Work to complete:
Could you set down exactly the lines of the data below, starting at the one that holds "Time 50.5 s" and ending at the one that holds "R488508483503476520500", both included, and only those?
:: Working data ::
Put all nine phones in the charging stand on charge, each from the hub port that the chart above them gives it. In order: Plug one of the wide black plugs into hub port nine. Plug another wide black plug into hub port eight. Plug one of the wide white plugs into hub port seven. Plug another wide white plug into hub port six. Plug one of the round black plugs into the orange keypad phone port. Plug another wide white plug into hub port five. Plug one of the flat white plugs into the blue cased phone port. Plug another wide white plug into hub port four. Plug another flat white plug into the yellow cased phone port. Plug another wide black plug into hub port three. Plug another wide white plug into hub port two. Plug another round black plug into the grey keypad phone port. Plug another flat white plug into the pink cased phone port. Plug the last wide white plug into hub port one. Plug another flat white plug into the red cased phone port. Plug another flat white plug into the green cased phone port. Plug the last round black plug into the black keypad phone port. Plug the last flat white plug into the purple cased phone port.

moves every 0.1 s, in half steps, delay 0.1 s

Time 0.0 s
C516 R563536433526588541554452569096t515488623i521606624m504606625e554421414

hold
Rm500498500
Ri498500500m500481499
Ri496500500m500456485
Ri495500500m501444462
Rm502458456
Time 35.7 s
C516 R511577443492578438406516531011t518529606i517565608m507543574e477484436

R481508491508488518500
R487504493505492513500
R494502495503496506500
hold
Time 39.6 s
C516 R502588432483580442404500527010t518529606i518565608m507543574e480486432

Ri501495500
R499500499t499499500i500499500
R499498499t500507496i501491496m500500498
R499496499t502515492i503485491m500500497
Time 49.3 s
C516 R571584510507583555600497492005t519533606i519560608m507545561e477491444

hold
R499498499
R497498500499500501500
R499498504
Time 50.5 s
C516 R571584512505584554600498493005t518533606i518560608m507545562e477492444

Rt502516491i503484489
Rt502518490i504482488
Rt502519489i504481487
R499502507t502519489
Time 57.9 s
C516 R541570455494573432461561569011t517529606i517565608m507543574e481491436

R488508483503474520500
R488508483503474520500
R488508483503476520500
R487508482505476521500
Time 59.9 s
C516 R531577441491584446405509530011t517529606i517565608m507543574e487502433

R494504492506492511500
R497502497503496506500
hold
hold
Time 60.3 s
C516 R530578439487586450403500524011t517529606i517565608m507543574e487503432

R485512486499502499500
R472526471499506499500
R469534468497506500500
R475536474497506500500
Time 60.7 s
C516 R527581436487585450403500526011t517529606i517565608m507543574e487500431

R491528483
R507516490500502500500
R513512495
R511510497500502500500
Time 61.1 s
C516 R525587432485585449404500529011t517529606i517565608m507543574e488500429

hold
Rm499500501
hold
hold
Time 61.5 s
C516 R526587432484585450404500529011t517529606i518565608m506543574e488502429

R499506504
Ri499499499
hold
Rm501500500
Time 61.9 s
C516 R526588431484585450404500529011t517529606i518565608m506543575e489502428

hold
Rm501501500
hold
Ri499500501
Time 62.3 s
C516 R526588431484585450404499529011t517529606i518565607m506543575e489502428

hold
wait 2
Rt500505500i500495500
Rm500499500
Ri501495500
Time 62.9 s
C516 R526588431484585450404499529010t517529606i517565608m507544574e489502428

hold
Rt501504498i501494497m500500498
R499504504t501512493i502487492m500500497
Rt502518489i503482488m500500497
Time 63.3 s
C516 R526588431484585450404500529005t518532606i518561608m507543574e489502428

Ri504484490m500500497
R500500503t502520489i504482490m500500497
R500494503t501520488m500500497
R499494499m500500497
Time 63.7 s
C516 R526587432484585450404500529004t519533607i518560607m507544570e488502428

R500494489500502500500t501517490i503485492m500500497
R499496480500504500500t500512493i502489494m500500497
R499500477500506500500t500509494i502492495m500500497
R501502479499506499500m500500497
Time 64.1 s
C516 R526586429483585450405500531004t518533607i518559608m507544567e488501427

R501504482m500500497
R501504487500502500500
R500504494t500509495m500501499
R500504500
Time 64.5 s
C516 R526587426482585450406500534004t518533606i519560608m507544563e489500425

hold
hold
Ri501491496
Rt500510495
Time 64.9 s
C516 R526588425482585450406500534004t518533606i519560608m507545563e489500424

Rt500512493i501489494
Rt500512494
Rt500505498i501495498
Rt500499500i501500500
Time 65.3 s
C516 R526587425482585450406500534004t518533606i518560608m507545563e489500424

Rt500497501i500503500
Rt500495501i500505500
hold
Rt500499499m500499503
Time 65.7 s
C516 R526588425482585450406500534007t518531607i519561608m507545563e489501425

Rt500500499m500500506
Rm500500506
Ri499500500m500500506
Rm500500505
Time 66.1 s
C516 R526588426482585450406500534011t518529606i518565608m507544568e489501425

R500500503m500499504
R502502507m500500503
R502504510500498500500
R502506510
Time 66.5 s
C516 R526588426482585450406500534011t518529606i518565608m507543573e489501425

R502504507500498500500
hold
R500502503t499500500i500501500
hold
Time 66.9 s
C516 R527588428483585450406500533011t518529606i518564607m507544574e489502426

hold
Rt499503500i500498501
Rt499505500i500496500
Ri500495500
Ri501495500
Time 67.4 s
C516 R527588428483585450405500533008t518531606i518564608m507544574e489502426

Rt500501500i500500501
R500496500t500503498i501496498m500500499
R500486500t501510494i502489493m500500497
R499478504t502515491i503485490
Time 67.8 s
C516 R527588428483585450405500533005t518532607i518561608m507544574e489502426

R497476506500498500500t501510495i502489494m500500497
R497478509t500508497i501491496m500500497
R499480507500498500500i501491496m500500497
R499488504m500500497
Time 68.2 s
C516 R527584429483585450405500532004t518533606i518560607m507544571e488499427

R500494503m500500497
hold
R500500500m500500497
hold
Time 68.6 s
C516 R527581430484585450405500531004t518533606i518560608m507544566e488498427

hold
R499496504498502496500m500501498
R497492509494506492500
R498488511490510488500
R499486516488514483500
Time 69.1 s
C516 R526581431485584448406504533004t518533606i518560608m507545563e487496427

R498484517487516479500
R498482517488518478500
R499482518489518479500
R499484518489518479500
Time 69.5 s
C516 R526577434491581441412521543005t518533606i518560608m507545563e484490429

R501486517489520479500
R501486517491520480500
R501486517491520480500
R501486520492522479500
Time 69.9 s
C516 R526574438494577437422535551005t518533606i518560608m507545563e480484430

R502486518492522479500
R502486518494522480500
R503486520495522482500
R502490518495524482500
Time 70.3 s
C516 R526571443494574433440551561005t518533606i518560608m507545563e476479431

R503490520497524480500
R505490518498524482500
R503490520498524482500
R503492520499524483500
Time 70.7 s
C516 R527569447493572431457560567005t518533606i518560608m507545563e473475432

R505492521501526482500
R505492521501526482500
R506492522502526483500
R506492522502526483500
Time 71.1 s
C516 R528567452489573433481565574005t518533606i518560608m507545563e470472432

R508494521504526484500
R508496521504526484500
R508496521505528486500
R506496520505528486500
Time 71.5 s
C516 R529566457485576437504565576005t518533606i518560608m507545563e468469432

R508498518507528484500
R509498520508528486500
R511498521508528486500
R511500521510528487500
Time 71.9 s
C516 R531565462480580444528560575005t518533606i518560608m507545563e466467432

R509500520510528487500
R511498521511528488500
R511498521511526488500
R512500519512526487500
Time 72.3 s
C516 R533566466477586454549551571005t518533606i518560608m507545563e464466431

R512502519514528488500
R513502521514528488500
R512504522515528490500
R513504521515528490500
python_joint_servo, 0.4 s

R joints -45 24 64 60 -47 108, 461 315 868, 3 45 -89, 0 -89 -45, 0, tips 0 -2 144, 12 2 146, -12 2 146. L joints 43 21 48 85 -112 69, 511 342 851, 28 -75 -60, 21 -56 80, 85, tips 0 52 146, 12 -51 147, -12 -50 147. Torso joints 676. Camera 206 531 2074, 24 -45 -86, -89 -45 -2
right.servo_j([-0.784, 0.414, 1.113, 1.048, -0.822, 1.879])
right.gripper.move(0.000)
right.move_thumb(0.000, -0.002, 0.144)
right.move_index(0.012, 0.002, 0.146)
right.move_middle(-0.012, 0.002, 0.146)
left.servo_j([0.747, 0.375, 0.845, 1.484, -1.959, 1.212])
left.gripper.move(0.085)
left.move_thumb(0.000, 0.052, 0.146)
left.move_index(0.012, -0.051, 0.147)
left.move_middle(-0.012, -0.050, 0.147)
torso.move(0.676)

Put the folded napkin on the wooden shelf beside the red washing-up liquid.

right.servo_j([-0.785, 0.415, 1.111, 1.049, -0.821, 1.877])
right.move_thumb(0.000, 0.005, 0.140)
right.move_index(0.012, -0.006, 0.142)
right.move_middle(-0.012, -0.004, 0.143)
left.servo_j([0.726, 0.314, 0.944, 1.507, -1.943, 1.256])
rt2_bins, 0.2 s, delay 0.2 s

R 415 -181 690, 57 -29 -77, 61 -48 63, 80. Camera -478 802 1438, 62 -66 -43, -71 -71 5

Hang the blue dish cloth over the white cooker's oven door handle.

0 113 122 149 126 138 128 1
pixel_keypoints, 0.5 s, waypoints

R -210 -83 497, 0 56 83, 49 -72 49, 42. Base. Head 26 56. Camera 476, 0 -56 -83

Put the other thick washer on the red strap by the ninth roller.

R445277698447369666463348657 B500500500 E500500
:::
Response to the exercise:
Time 50.5 s
C516 R571584512505584554600498493005t518533606i518560608m507545562e477492444

Rt502516491i503484489
Rt502518490i504482488
Rt502519489i504481487
R499502507t502519489
Time 57.9 s
C516 R541570455494573432461561569011t517529606i517565608m507543574e481491436

R488508483503474520500
R488508483503474520500
R488508483503476520500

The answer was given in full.